“Imagine a series of encounters with other positions, which you personally may feel more or less an affinity or lack of affinity with but all of which you treat as being legitimate answers to a question – even the ones with which you might disagree. This method of ongoing dialogue itself prefigures an answer to the question in this case: what a better politics of crime would look like.” That, in a nutshell, is the significance of the most recent research project Professor Ian Loader (Centre for Criminology, University of Oxford) is undertaking in collaboration with Professor Richard Sparks (University of Edinburgh).
It all started several years ago when Professors Loader and Sparks published a book entitled Public Criminology? (Routledge, 2010), an analysis of what criminologists are trying to accomplish when they promote their ideas beyond the academy, in public debates and towards official policy. One of the main conclusions of the book was that criminologists are trying to construct a better politics of crime and its regulation.
Reviews at the time pointed out that the authors offered only a brief sketch of what they thought a better politics of crime and its regulation would actually look like. The result is the project that Professor Loader describes, to be published as a book, under the working title of Ideologies and Crime.
Originally, the authors wanted to approach the question from within a broadly social democratic tradition of thought – and this remains the eventual aim. But it soon became apparent that the project required a prior engagement with the plurality of political traditions. An answer rooted in the social democratic tradition would simply be one among many others informed by different political traditions. What emerged was an attempt to map out how perspectives rooted in political ideologies shape the ways people think about questions of crime control. The project is also an opportunity to think through how crime and related issues of security and terrorism have influenced political fortunes in recent decades, sometimes even changing the contours and substance of ideological positions.
The project involves a full-scale reconstruction and appraisal of how different political traditions – such as neoliberalism, liberalism, conservatism, feminism, and various new kinds of political movements around environmentalism and cosmopolitism – would approach and answer the question of good crime governance. This has been the main thrust of a recent paper on “Ideologies and Crime: Political Ideas and the Dynamics of Crime Control,” to be published in the journal Global Crime later in 2016. The paper serves as a kind of prospectus for the book, according to Professor Loader.
But Professors Loader and Sparks see their project as much more than compiling a compendium of diverse arguments. “It is not necessarily to tell the world what we think better politics of crime looks like. It is about trying to shift the conversation about crime onto a different terrain. When people are thinking about crime there is always more at stake than the questions how to prevent it, how to reduce it, and how to rehabilitate offenders. Crime generates passions, it invokes a whole emotional register of blame, censure, condemnation; it is about sympathy, empathy, solidary, mercy and remorse.”
Professor Loader’s recent visit to the Allard School of Law gave him an opportunity to present a paper that forms part of this research entitled “Populism and Technocracy in Crime Control” (to be published in the 6th edition of Oxford Handbook of Criminology in late 2016).
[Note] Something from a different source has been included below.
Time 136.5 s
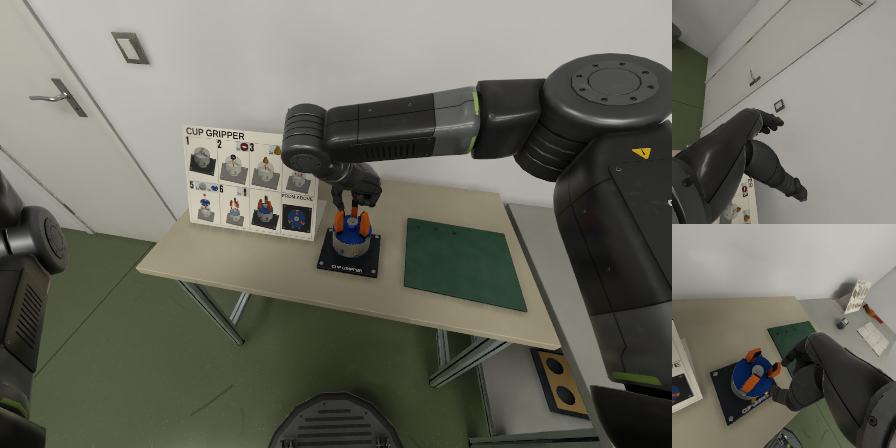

Also envisioned as another chapter in their forthcoming book, it is an attempt to reconstruct what is distinctive about populism as a particular strand of political thought in relation to thinking about crime. Professors Loader and Sparks see populism as a force that denigrates expertise and what it sees as elitism in criminal justice, pressing instead the claims of the excluded, whether victims, or the ‘law-abiding majority’ – or simply public opinion. Yet what emerges is that populism and technocracy have more in common than it sometimes seems.
“They arise out of the same anti-political context – from a lack of public faith and trust in democratic politics that is creating a vacuum populism and technocracies both try to fill. Another commonality is that both of them in different ways squeeze out democratic procedures. They neglect the importance of enabling people to participate actively and meaningfully in areas that affect their lives, including questions about crime and responses to it as the means to generate democratically legitimate forms of crime control.”
It becomes clear that, in working towards a way of thinking about crime control politically, Professors Loader and Sparks are in fact reflecting on the meaning and significance of a whole series of ideas in political thought, addressing such key concepts as authority, justice, rights, freedom and obligation – in other words, capturing in concrete form a broad discussion about the nature of political life.
For further information on the project please contact Professor Ian Loader directly.
PROFESSOR IAN LOADER
Ian Loader is Professor of Criminology in the Centre for Criminology at the University of Oxford and a Professorial Fellow of All Souls College (since 2005). He previously worked as a Professor of Criminology at Keele University, and as a Lecturer in Criminology and Jurisprudence at the University of Edinburgh. His research interests include policing and security, penal culture and politics, public sensibilities towards crime, order, and justice, the relationship between crime control and political culture and ideologies, and criminology and social and political theory.